The spurn of the screw

Now there’s one less way for Big Coal to screw over Americans

By on Jul 1, 2016Share

The Obama administration took a small step on Thursday to prevent coal companies from fleecing taxpayers.

Until now, the biggest coal conglomerates were getting away with scamming the government by selling coal mined on federal land to their own subsidiaries for a discounted, below-market price. Since the government’s royalties from that coal are a percentage of the sale price, that meant the companies were paying lower royalties than they should have been. Forty-two percent of the coal produced in Wyoming’s Powder River Basin — the biggest coal-producing area in the U.S. right now — was being sold through these “captive transactions,” according to Public Citizen, a good government advocacy group.

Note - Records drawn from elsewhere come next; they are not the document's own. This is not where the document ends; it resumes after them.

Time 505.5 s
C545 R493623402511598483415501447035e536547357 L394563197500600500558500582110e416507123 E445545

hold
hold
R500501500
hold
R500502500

On Thursday, the Interior Department issued a new rule that puts a stop to that practice.

“One of the things Cloud Peak [Energy] and other coal companies were doing is selling to an affiliate at the mine mouth and then selling it in the export market at a significantly higher price,” says Tyson Slocum, director of Public Citizen’s energy program. This new rule will allow the department to more accurately calculate the “market value” of coal, oil, and gas extracted on public land and make sure it’s getting paid fair royalties. Slocum estimates that this could bring in an additional $300 million per year in royalties.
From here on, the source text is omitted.